Managing burn injuries during Diwali: Dr. Sunil Keswani

M3 India Newsdesk Nov 06, 2018

Dr. Sunil Keswani, an acclaimed Cosmetic Surgeon provides the treatment protocol and clinical management tips for treating burn injuries, commonly reported during Diwali. 



Diwali, a religious and cultural festival celebrated all over India as well as outside the country has people lighting earthen lamps and bursting firecrackers. But, there are also many burn injuries reported during this season, especially during the first 3 days of the festival.


Research studies have shown that 70% burns in the age group of 10 to 15 is from firecrackers (64% are from flowerpots, 13% from bombs, and 9% from chakras). Flowerpots, bombs, and chakras are the main causative agents of firecracker burns in India.

The hands, face, and eyes are more commonly affected body parts during such accidents. Careless lighting of crackers during Diwali or lighting crackers as part of a competition among children often leads to these mishaps. Lack of adult supervision, use of synthetic clothing and flammable flowing fabrics add to the problem.


Flame burns and treatment

In flame burn wounds, subjective and objective evaluation is needed.

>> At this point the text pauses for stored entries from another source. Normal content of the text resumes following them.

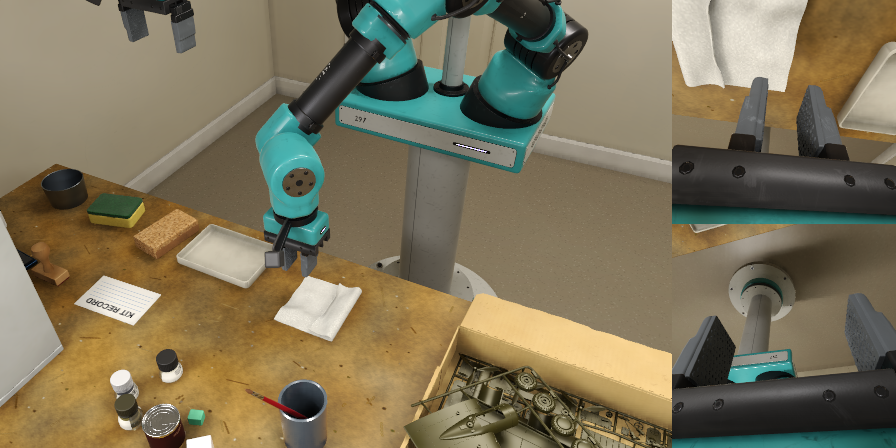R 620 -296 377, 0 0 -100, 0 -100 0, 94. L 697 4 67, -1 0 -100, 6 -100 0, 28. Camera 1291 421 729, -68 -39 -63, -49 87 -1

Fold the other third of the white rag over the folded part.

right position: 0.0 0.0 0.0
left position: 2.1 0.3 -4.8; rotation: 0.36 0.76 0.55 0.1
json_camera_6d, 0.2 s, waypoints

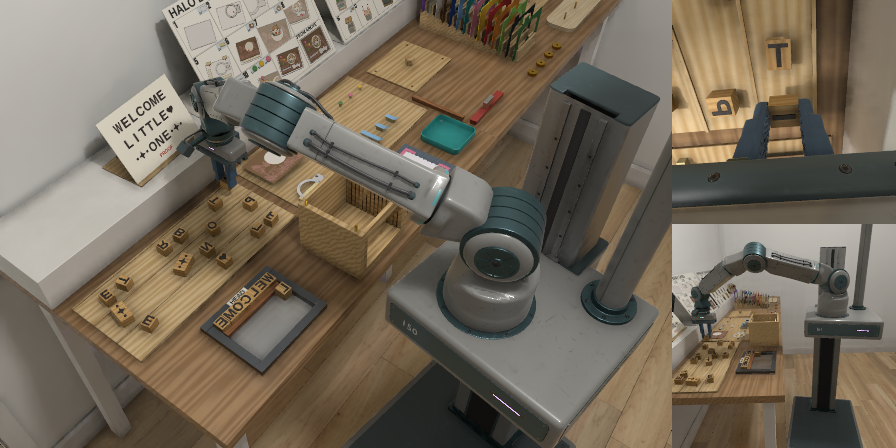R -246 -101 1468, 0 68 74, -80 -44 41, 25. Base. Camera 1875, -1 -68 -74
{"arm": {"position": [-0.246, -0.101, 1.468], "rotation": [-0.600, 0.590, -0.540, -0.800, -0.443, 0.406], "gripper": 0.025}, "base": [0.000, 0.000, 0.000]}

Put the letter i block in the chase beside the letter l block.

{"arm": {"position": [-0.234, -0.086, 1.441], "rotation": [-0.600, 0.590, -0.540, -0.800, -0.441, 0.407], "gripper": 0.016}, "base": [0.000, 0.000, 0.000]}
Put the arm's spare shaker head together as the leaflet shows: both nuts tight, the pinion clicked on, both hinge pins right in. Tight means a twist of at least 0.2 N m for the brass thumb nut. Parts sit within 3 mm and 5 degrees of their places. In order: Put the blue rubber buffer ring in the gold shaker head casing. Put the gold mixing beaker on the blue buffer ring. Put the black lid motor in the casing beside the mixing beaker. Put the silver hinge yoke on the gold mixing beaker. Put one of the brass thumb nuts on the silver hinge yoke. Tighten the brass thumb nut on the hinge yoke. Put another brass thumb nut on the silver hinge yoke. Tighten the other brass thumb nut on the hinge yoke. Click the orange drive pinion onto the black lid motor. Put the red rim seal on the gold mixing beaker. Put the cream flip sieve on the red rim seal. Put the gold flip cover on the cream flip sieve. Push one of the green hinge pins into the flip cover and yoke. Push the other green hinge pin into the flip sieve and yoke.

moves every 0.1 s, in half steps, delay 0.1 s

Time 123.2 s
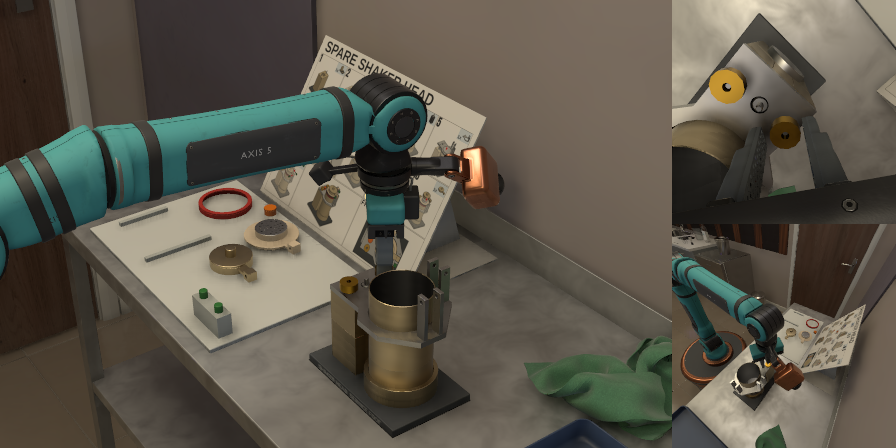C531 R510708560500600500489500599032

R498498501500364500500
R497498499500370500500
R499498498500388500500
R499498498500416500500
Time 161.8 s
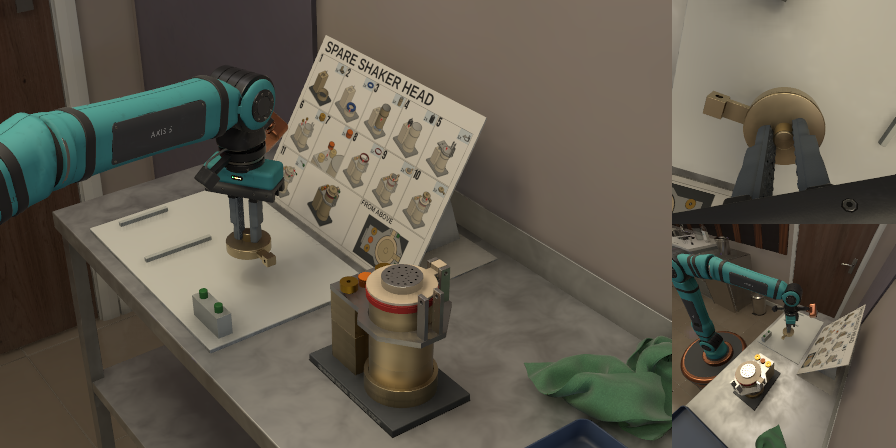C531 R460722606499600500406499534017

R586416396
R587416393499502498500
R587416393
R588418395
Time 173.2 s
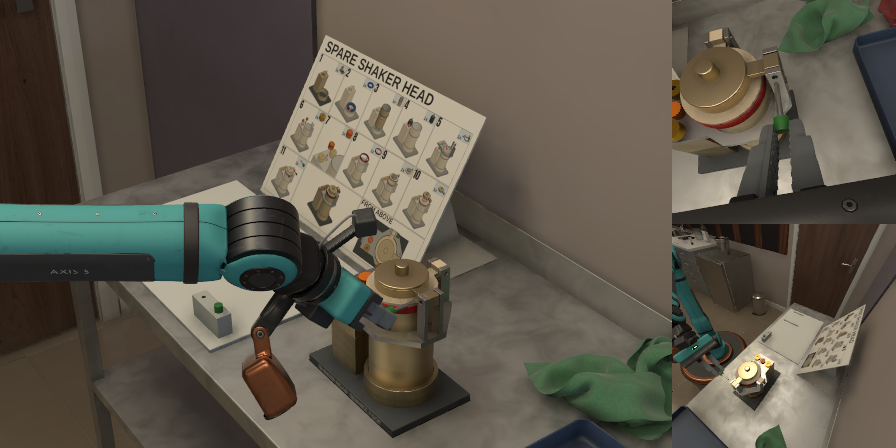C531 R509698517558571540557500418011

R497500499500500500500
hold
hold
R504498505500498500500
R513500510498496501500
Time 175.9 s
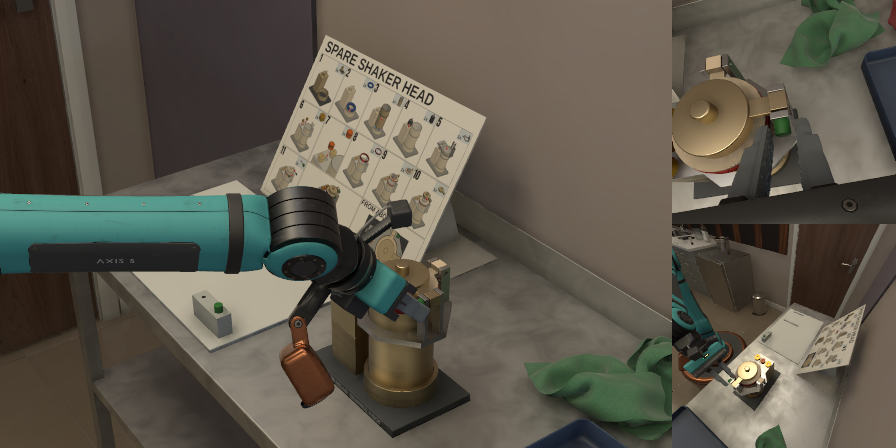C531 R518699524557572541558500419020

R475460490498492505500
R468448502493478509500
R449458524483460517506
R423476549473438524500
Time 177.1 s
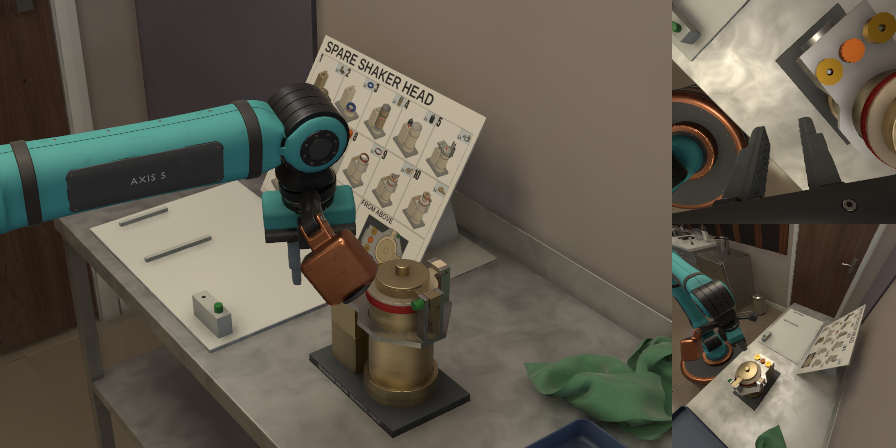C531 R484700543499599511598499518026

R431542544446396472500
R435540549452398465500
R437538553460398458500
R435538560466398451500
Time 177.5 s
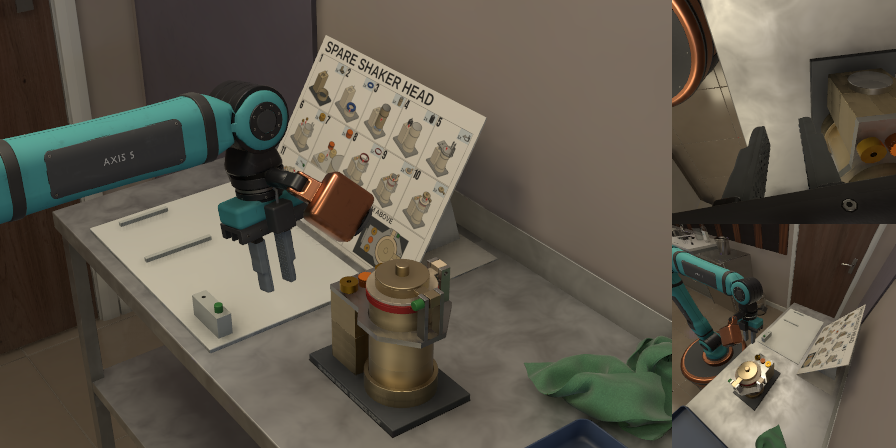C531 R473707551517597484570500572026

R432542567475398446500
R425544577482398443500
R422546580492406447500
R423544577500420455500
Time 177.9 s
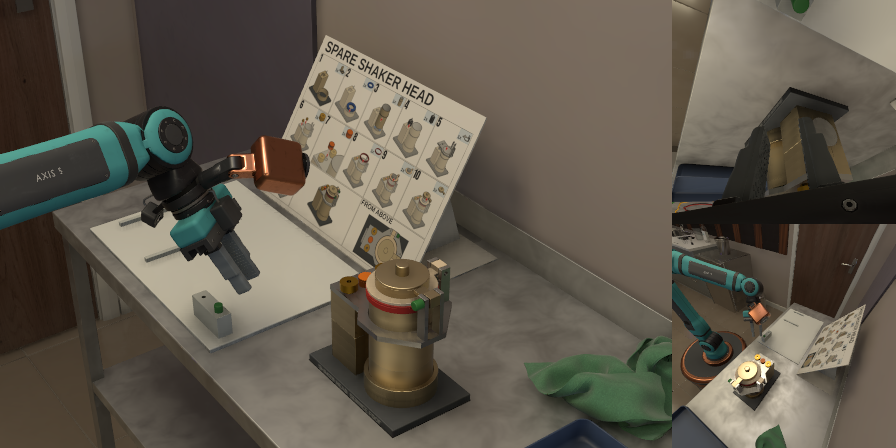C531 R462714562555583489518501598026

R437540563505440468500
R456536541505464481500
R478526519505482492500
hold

  • Subjective evaluation of burn wound is based on the external features of the wound such as wound appearance, capillary refill, and burn wound sensibility to touch and pinprick
  • Objective evaluation is based on the base of the wound site, size and depth, and age of the patient

Most of Diwali burns are minor- less than 10%.

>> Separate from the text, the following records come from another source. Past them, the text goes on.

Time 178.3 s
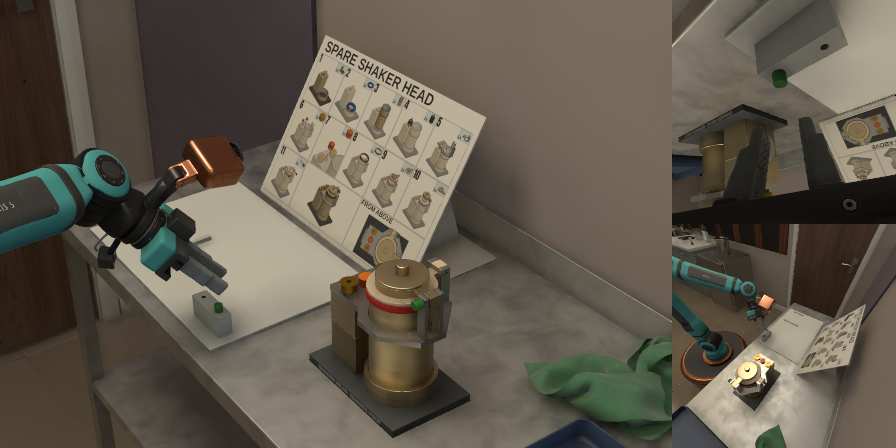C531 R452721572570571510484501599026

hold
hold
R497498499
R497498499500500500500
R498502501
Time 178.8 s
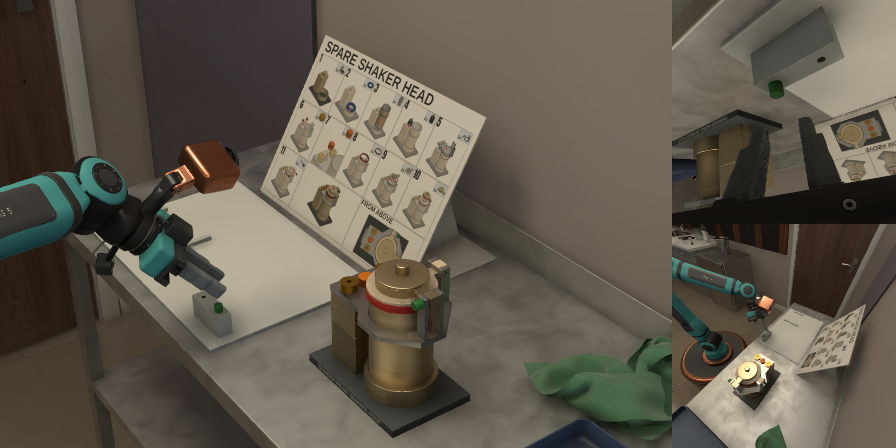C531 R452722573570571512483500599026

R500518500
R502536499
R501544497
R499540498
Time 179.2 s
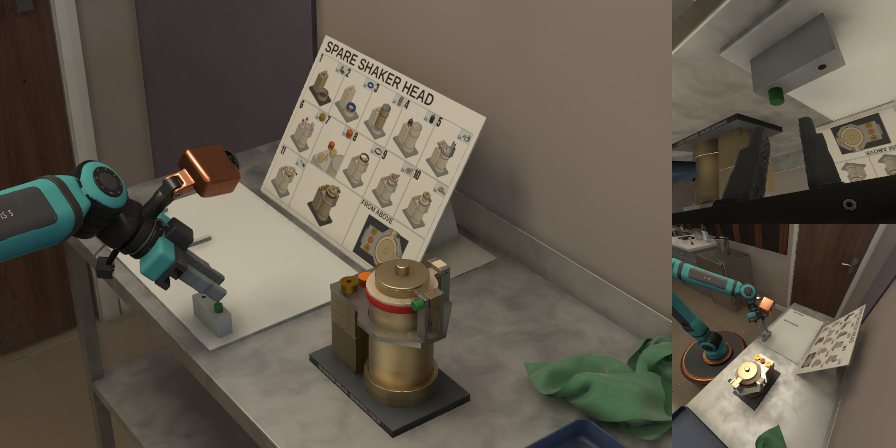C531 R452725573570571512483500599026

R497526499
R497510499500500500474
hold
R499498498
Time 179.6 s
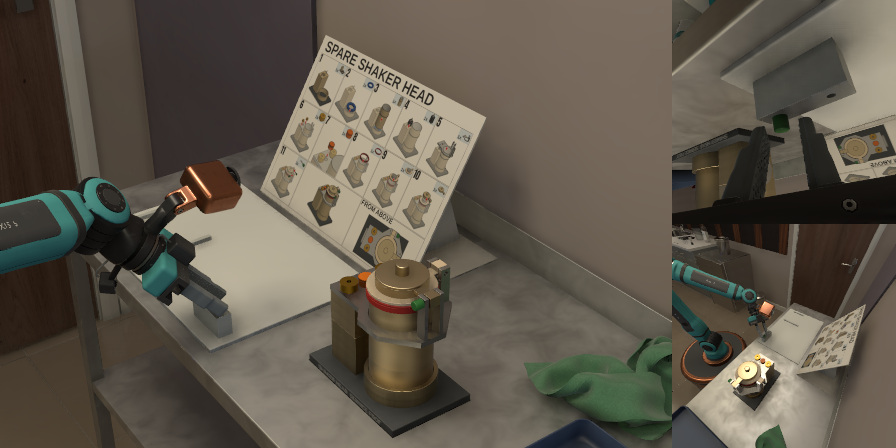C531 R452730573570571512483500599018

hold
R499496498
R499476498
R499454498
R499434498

Wound assessment and treatment

The wound site is assessed based on the anatomical part that is affected.

  • Size of the burn is usually represented as a percentage of total body surface area (%TBSA) by using Wallace rule of nines, Lund and Browder chart, and the rule of palm
  • Depth of the burn wound is measured from the visible area to the deepest area

Wound depth is categorised as follows:

  • Epidermal
  • Superficial Dermal- usually pink, moist, blistered, blanch on pressure and are very painful
  • Mid-Dermal- difficult to assess on the first look, but after 10-14 days the wounds reveal their true depth (second look)
  • Deep Dermal- wound is dry and pearly (waxy) and white in color
  • Full-thickness- visible thrombosed capillaries, venules, or other blood vessels, leathery in appearance, painless, leads to loss of hair follicles, sebaceous and sweat glands

Blister Management

  • Small blisters (<5 cm) can be left in situ to act as a biological dressing
  • Large blisters (>5cm) should be ruptured if it is in an odd part (over joints) or if they produce functional impairment at the time of initial dressing

Assessing degree of burns

There are three types or levels of burns:

  • First degree:
    • It involves only the epidermis and this can be treated by antibacterial cream 
    • It heals spontaneously in 7 days
  • Second degree: A second-degree burn involves the whole epidermis and varying depth of dermis and is classified into superficial and deep burn
    • Second-degree superficial burn can be treated by regular dressing with antibacterial cream under aseptic precautions and it heals spontaneously in 7 to 14 days
    • Second-degree deep burn requires surgical intervention in the form of early skin excision and grafting with autograft or homograft
  • Third-degree: It does not heal spontaneously and requires surgical intervention

Acute burn management protocol

First aid

  • Water should be poured on burn wounds for 3 to 4 hours or till the burning sensation subsides, but ice-cold water is not recommended on burn wounds because it can be dangerous
  • In case water is not available, the patient should be wrapped in a clean thick blanket or cloth and the victim should be made to rest on the floor

Treatment according to the anatomical part

Face, eyes and hand burns are more commonly reported during Diwali.

  1. Eye burns:
  • Ophthalmic opinion is required to rule out corneal injury and per orbital oedema
  • Treatment involves irrigation with copious normal saline and maintenance of adequate lubrication by use of antibiotic drops or ointment
  1. Face burns: Lips and mouth burn wounds should be treated with local application of lubricant cream or ointment to prevent cracking and bleeding
  2. Hand burns:
  • Wound should be treated with close sterile dressing using Soframycin cream and dressing needs to be changed every alternate day 
  • Kollagen-M dressing should be done for superficial burns 
  • Hands and feet should be elevated, especially if the wounds are in the extremities
  • The patient should be advised complete bed rest 
  • Oral antibiotics, anti-inflammatory, and analgesic drugs should be prescribed for healing
  • To prevent functional deformities, physical rehabilitation (physiotherapy) should be advised for 15 days after complete wound healing

 

Disclaimer- The views and opinions expressed in this article are those of the author's and do not necessarily reflect the official policy or position of M3 India.